A
recent
Scientific American article laid out a plan to scale up solar
power’s contribution to our nation’s energy from less
than .5% to 35% by 2050. Authors Zweibel, Mason and Fthenakis focus
their proposal on producing electricity where the sun shines the
most and the brightest, in the Southwest, and delivering it via
direct current transmission to neighboring regions. They believe it
would take subsidies on the order of $400 billion through 2020 and
then solar is expected to be cost-effective without significant
government support. The investment would pay off enormously by
lowering the trade deficit and reducing energy insecurity largely
caused by oil imports.
The plan calls for some 30,000 square miles to be converted
into 3,000 GW of solar farms in the deserts of California, Arizona,
Nevada, and others in the region. This is enough to provide 69% of
our electricity needs, including powering 344 million PHEVs. To
even out the intermittency of generation from solar, energy would
be stored in compressed-air facilities in geological formations
nationwide. Such an area seems gigantic, but is less than that
needed to generate an equal amount of power from coal including
both the mining facilities and the plants.
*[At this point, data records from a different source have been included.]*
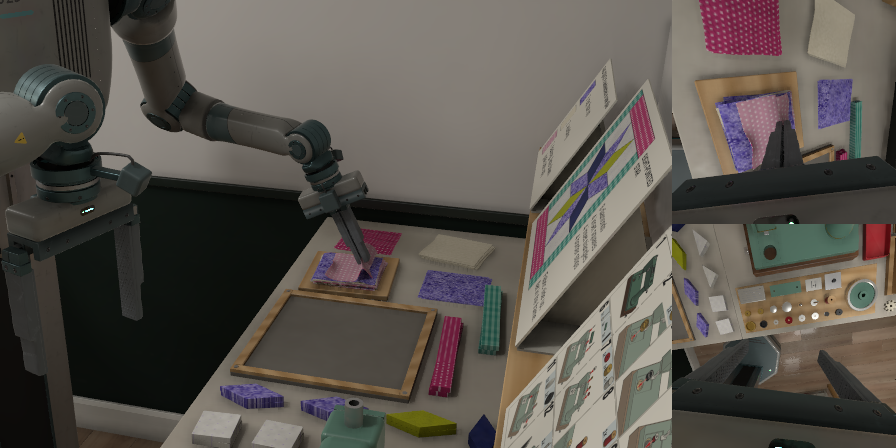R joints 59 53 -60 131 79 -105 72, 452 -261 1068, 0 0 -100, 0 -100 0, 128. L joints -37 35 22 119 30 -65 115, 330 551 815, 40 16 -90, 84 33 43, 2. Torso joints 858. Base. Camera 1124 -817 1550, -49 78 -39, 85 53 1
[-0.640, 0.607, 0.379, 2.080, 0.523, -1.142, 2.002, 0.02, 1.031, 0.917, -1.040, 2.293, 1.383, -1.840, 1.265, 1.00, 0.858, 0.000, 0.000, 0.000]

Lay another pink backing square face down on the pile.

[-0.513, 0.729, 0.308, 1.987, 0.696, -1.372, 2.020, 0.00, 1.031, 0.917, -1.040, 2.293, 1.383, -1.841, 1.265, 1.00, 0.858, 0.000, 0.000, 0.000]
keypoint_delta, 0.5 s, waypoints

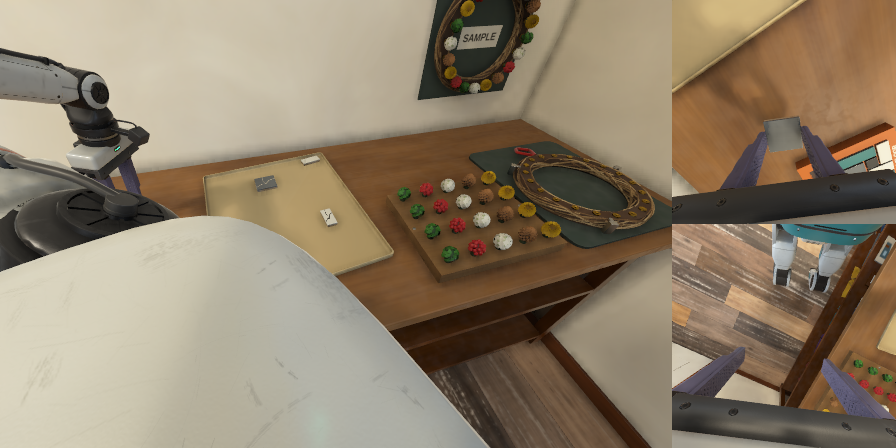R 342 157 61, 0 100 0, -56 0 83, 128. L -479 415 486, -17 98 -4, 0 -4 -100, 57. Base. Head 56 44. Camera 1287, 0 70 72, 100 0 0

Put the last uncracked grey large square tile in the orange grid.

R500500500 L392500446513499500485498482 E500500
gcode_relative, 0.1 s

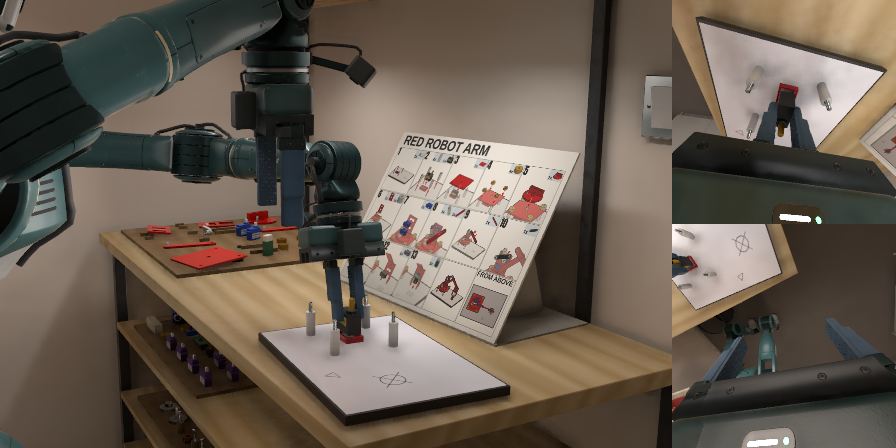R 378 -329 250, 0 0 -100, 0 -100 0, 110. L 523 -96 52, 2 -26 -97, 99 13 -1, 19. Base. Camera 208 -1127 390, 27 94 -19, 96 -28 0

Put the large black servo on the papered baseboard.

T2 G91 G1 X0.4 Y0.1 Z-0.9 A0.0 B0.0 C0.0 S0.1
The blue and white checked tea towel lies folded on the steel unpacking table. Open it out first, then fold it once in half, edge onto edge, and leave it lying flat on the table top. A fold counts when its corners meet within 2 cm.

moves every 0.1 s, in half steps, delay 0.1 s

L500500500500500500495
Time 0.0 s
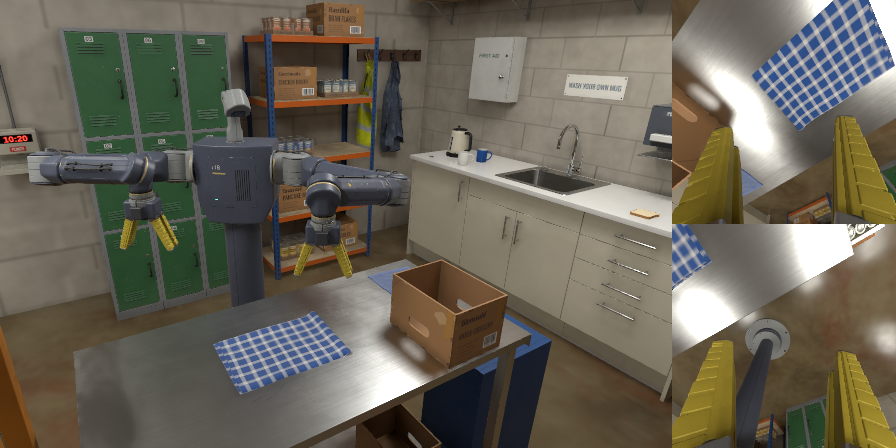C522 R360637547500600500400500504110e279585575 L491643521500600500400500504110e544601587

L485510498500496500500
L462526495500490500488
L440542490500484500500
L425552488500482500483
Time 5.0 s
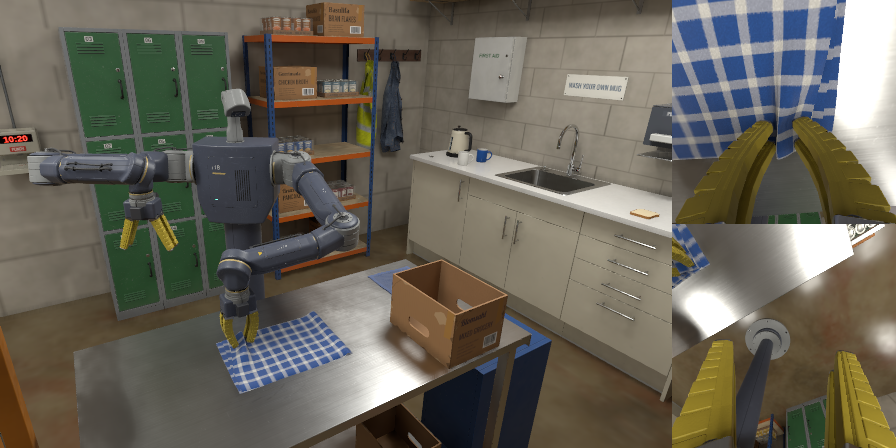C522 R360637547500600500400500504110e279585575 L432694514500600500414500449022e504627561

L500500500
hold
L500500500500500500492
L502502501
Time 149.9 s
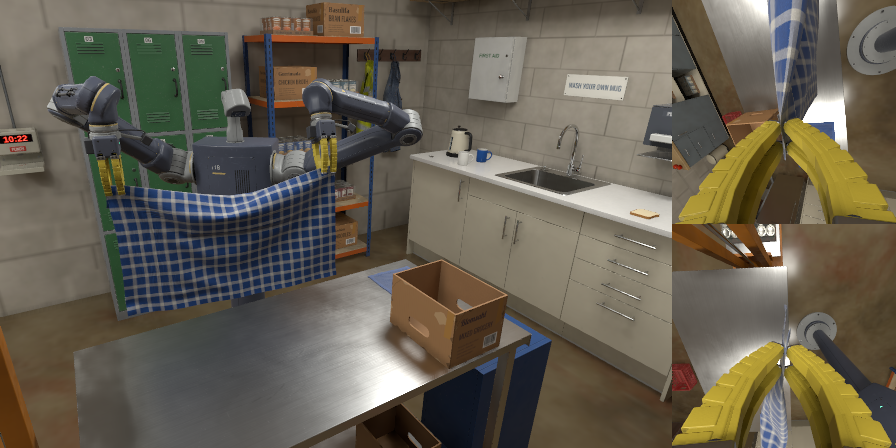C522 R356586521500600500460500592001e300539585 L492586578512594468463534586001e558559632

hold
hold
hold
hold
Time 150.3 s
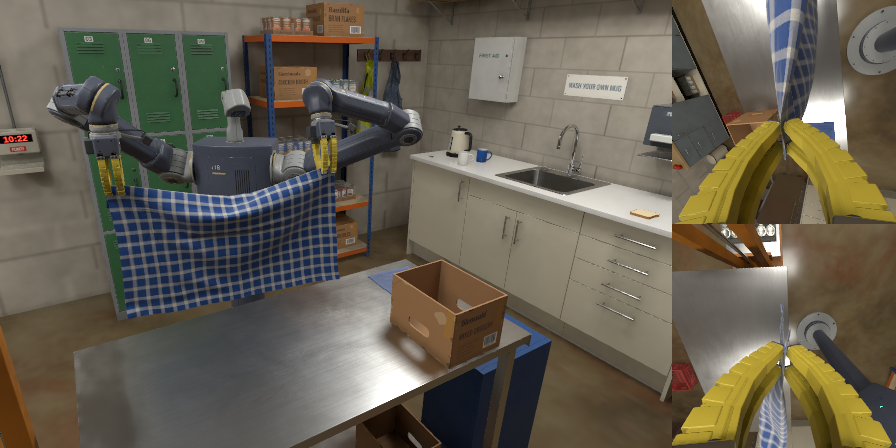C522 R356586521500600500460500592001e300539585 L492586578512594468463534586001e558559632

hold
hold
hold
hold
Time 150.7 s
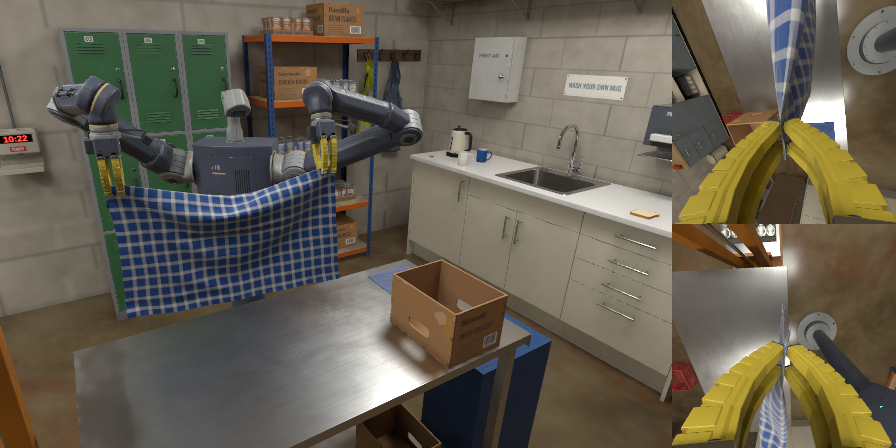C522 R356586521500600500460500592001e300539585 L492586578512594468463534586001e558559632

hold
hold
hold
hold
The grand plan was
presented with conservative assumptions that no further
technological and cost improvements would be made beyond 2020, and
they still found that by 2100 essentially all US energy could be
powered by renewables, mainly solar.
All this would cost taxpayers less than the current
Iraq war and occupation. My hat goes off to the authors, and I
hope to help this plan come to fruition over the next few decades
as a crucial element of the sustainable energy transition!
2 Comments
Margaret McCarthy
That's a fantastic idea. How likely is it to need significant legislation to implement? Do you think that the first stages could be up and running by 2020?
Dennis Markatos
I think the solar farms will first need to prove themselves for the local Southwest market, and then those states and the region can see exporting the power as a profitable project (along with financing assistance for the transmission from state and federal leaders). If the oil price keeps climbing (and other fossil fuels on its back), then I think solar innovators will continue to progress toward such a plan. First we need to catch up with nations like Germany that has 1% of its electricity from solar (even though their sunshine is often cloaked in clouds as opposed to the relentless Southwest sun). Last year, solar installation additions were 55% higher than in 2006 at 220 MW. If we can continue such rapid growth ~50% per year, we would have 40 GW added per year by 2020 (eight times the large wind capacity growth last year). These are big ifs, but increased innovation, rising prices of other sources of energy, and concern over climate change should support rapid growth at some level at least. We'll see how fast we can make it.